The way we converted the Excel file to CSV changed the timestamp format. Make sure you look at the timestamp in the CSV file. A sample timestamp in the UCI CSV file is 2010-12-01 08:26:00. This suggests the following format pattern: yyyy-MM-dd HH:mm:ss. Since this timestamp has no timezone information, it’s necessary to add a default timezone[1].

If you get the format wrong, you’ll notice after the batch job has started:

strm list batch-jobs
... ERROR Invalid timestamp [Text '2010-12-01 08:26:00' could not be parsed at index 4] in row #1

In this case, your batch-job will remain; you’ll have to manually delete it with strm delete batch-job .... [2]

Defining data purpose

An important obligation for lawful data processing is that you obtained data under a legitimate legal ground: the purpose. Such purposes can be legitimate interest or contract obligations, or simply consent from a data subject.
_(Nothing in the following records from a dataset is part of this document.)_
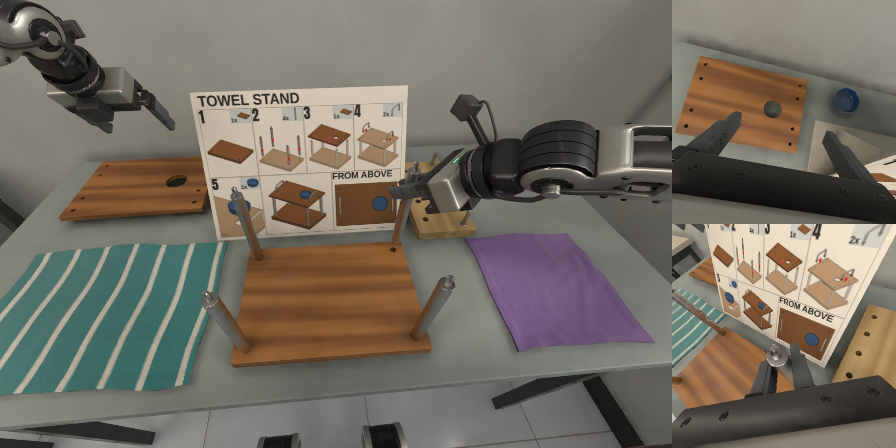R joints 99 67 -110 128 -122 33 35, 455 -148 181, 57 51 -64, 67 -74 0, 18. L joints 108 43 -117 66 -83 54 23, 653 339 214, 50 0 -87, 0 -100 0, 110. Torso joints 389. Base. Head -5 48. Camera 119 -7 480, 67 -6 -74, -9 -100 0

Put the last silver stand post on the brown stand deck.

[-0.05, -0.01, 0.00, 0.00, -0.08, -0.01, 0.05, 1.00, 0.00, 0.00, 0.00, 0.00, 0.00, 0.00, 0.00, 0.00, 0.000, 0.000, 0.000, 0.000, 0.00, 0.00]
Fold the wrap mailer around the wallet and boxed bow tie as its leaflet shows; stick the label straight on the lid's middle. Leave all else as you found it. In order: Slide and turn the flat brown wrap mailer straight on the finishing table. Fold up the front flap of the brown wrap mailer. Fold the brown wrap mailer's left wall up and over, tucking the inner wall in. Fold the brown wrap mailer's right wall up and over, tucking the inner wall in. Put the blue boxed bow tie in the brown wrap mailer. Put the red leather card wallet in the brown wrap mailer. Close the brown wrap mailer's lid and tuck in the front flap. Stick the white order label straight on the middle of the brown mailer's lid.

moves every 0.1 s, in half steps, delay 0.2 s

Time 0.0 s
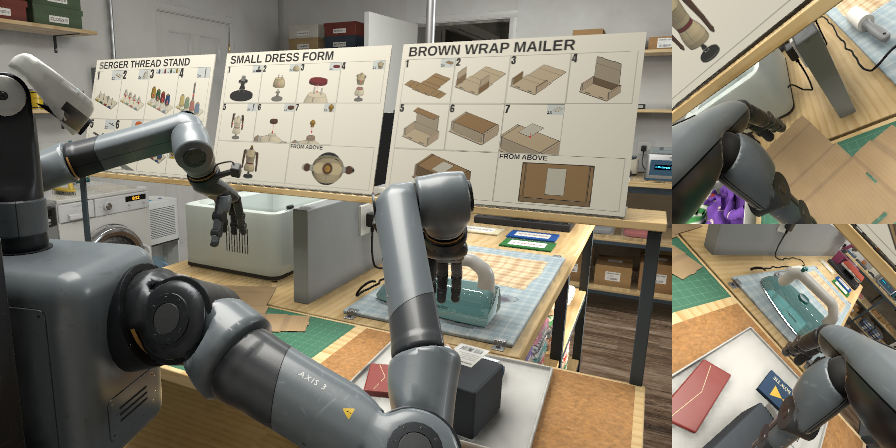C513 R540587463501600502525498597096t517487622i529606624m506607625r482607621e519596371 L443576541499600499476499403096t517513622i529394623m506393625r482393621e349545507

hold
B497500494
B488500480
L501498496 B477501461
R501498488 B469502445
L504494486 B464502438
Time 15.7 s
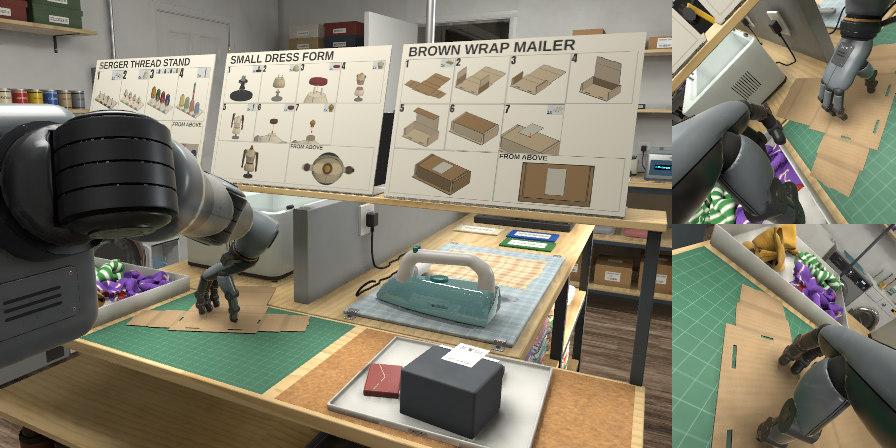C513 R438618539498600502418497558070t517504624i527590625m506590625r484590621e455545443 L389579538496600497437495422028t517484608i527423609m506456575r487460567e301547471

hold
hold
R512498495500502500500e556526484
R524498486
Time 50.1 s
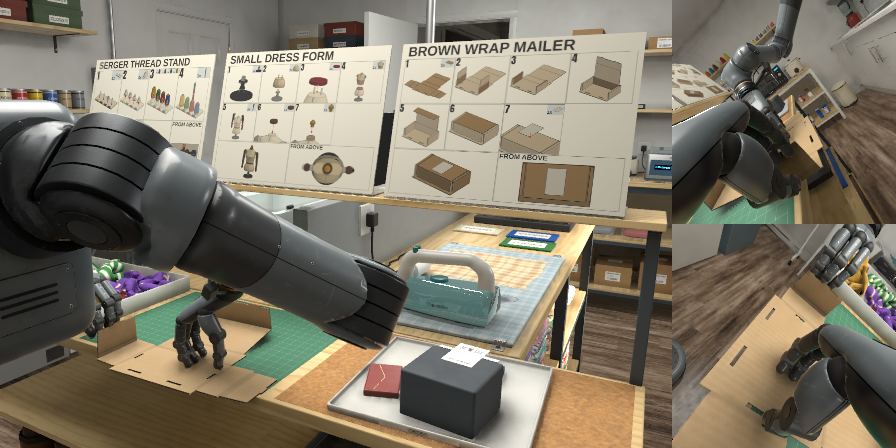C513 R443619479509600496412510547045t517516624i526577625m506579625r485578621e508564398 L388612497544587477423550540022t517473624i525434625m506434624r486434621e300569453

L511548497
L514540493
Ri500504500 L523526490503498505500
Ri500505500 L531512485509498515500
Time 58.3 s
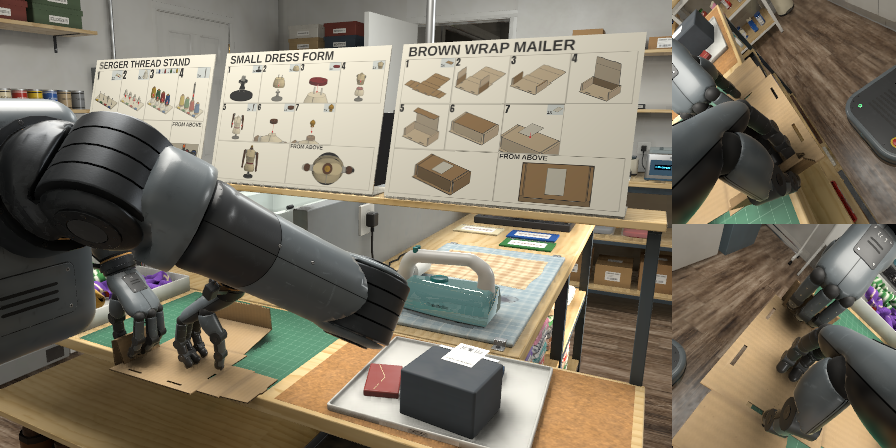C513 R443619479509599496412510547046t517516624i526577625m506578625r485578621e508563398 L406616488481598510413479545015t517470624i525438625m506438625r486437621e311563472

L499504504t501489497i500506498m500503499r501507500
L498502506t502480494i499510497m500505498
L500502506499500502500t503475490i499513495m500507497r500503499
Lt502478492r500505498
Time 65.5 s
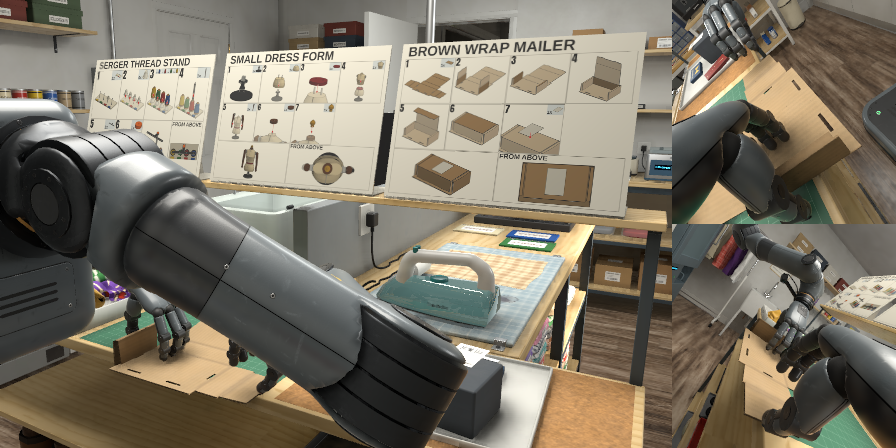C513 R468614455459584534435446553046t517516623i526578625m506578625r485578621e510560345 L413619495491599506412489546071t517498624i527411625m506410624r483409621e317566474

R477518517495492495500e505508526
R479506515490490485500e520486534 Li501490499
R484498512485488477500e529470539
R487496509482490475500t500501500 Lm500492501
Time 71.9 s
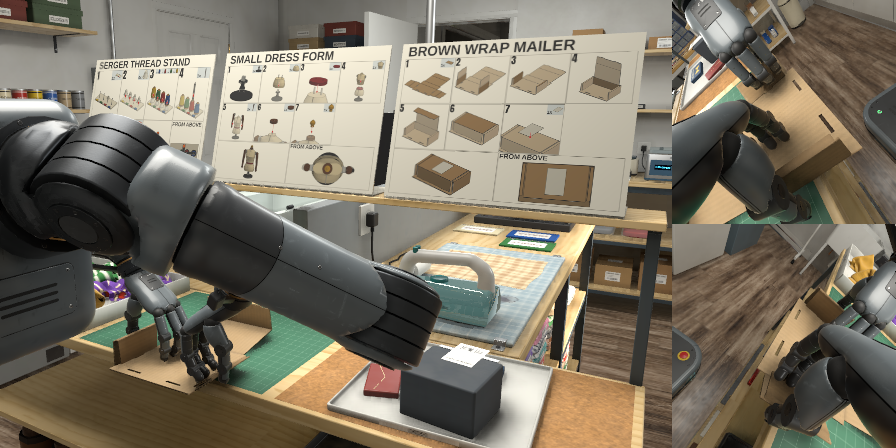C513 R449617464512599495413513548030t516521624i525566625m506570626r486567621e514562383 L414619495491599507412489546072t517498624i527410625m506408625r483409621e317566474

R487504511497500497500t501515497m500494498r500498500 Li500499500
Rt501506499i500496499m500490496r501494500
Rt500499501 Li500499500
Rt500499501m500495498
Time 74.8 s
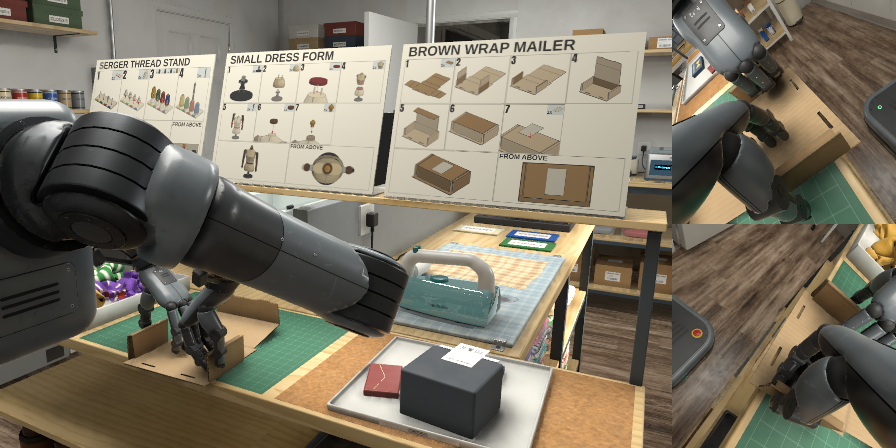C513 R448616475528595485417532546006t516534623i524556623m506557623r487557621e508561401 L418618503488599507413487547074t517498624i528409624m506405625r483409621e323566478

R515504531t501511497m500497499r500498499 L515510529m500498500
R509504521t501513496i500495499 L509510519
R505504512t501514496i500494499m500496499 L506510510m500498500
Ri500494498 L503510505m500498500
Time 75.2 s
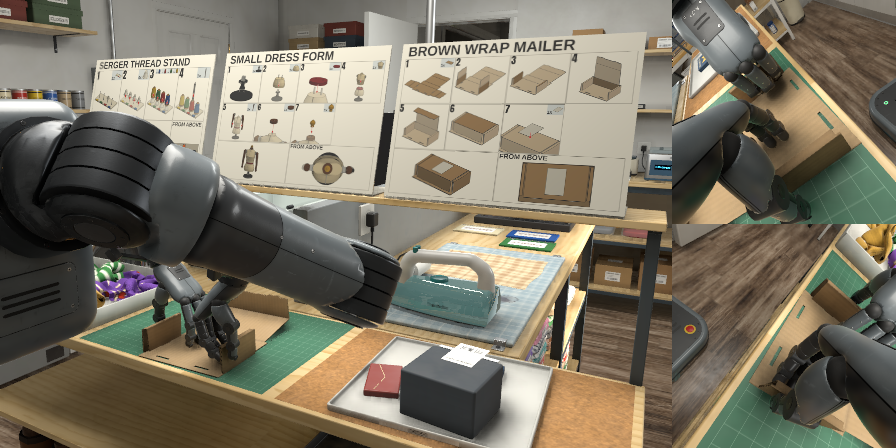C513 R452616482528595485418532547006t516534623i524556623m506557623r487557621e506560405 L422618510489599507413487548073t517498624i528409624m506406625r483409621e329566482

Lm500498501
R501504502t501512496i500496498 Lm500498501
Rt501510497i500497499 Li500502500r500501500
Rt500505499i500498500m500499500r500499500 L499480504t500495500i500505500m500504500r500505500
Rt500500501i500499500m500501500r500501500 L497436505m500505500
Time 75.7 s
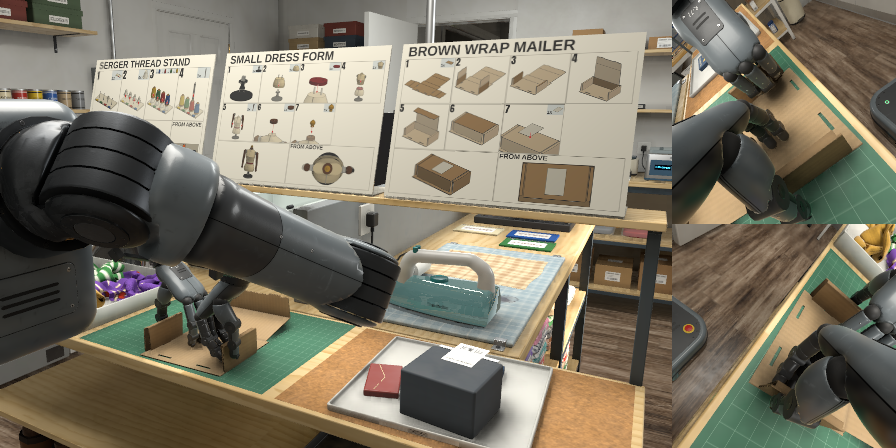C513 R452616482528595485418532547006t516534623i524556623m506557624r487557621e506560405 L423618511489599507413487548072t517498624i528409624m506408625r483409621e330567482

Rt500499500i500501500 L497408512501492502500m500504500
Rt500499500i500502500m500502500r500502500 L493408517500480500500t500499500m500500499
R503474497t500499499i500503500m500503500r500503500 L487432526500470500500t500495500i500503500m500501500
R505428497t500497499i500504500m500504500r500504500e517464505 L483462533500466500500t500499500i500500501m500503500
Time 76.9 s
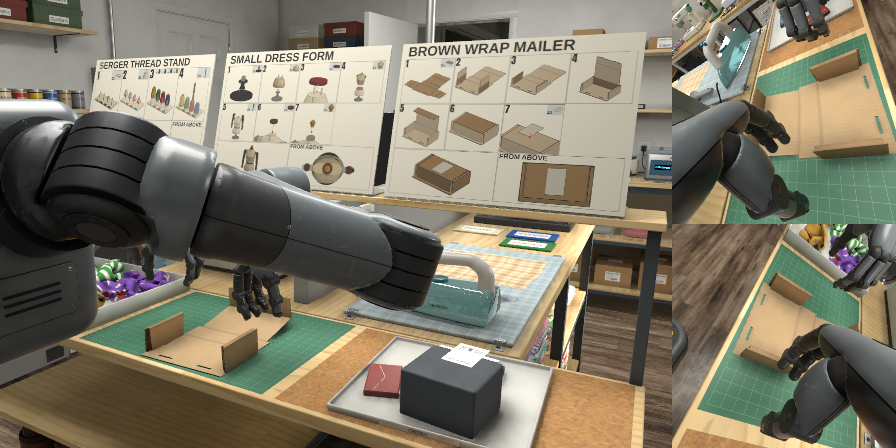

To properly apply the privacy lens to your data, the batch jobs needs information about the purpose under which each record was collected. For now we’ll focus on explicit instructions, but it can be found using pattern matching (that’s for another post).
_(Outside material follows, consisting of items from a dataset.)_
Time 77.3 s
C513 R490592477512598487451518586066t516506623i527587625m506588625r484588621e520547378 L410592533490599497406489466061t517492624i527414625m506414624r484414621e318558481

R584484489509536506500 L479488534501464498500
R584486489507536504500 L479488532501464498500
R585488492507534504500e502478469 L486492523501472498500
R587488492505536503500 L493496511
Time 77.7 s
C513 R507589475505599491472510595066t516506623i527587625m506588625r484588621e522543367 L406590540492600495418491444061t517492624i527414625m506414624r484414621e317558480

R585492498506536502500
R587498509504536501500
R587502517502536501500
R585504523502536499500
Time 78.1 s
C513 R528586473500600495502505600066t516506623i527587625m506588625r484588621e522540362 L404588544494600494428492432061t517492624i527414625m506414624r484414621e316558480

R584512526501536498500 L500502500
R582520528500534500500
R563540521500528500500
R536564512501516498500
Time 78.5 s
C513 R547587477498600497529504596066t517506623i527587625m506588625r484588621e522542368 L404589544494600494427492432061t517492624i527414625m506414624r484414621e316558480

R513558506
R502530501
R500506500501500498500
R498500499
In the sample dataset, original data purpose is absent, so we will have to provide a bulk level purpose to all the records in the whole file. Please note the formal name “consent” should be read as “purpose” (of which consent is a type)
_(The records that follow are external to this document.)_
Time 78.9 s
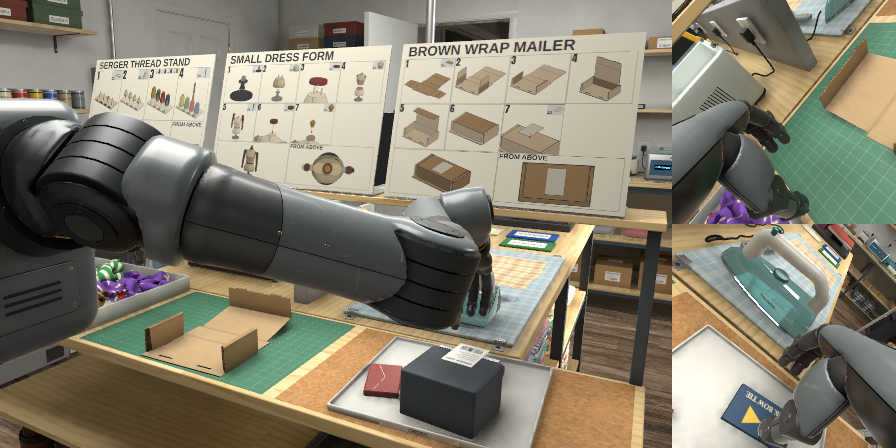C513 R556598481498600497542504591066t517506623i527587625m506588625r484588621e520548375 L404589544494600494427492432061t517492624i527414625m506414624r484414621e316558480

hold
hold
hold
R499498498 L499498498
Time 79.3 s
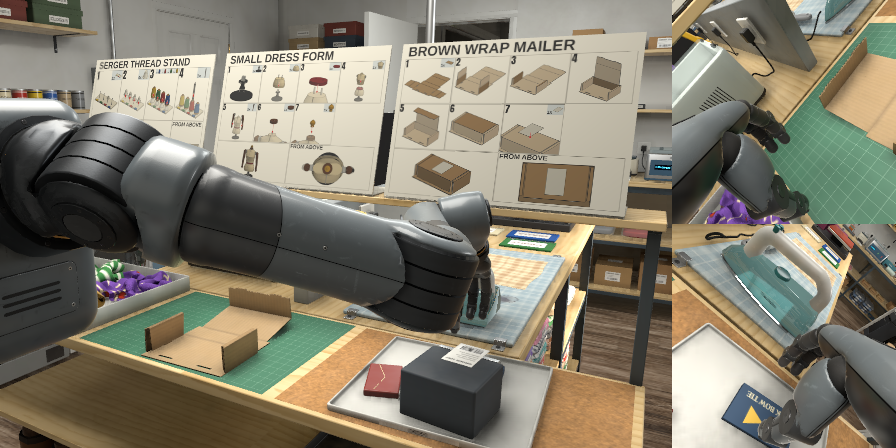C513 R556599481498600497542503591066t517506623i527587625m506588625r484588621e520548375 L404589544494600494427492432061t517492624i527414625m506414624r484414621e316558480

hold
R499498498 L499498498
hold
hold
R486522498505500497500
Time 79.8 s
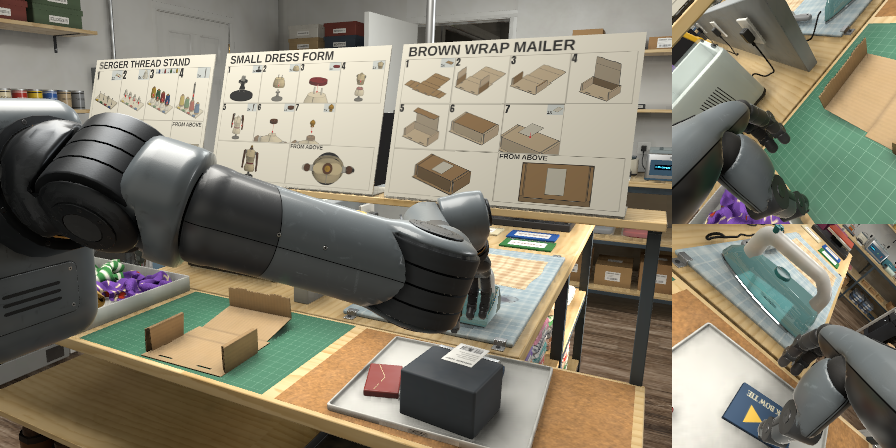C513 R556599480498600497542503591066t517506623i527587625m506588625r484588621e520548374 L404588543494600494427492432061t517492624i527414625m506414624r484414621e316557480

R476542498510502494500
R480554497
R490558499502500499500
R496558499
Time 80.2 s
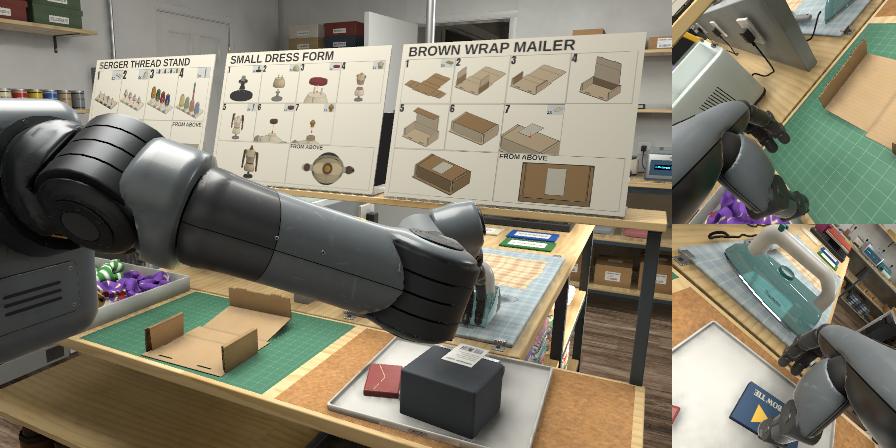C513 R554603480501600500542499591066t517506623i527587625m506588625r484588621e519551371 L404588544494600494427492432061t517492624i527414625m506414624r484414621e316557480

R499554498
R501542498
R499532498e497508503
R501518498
"consent": { "default_consent_levels": [ 2 ] },

After processing, every event/datapoint will have a strmMeta.consentLevels value that will in this case contain [2]. This consent is used for any further processing in your organization, and is from here on irrevocably connected to this datapoint. The integers we assign are freely defined: whatever the 2 means in your organization. See our documentation for more information about defining and mapping purpose.

Step 5. Assemble the batch-job-config.json file

The batch job is configured using a json file containing all the variables the jobs look for and is available from Schemastore.org

{
"source_data": {
// a connector to your cloud bucket
"data_connector_ref": { "name": "s3-batch-demo"},
"file_name": "uci_online_retail.csv",
"data_type": { "csv": { "charset": "UTF-8" } }
},
// all rows are given these consent levels
"consent": { "default_consent_levels": [ 2 ] },
"encryption": {
/* this defines a collection of encryption keys to be re-used for
successive runs of batch-jobs. If you leave this field out
it will default to your project id.
*/

"batch_job_group_id": "7824e975-20e1-4995-b129-2f9582728ca5",
"timestamp_config": {
// the column that contains the timestamp of the data point
"field": "InvoiceDate",
// how to parse its contents
"format": "yyyy-MM-dd HH:mm:ss",
// a timezone in case the field does not have timezone information.
"default_time_zone": { "id": "Europe/Amsterdam" }
}
},
// the data contract that defines the event
"event_contract_ref": { "handle": "strmprivacy", "name": "online-retail", "version": "1.0.0" },
// this is where the encrypted events are exported
"encrypted_data": {
"target": {
"data_connector_ref": { "name": "s3-batch-demo"},
"data_type": { "csv": { "charset": "UTF-8" } },
"file_name": "uci_online_retail/encrypted.csv"
}
},
// all the encryption keys created or re-used in this batch job run
"encryption_keys_data": {
"target": {
"data_connector_ref": { "name": "s3-batch-demo"},
"data_type": { "csv": { "charset": "UTF-8" } },
"file_name": "uci_online_retail/keys.csv"
}
},
// a list of derived data, decrypted and/or masked
"derived_data": [ {
"target": {
"data_connector_ref": { "name": "s3-batch-demo"},
"data_type": { "csv": { "charset": "UTF-8" } },
"file_name": "uci_online_retail/decrypted-0.csv"
},
"consent_levels": [ 2 ],
"consent_level_type": "CUMULATIVE"
}
]
}

Step 6. Run the batch job

And with all instructions defined, we’re ready to actually run our batch job!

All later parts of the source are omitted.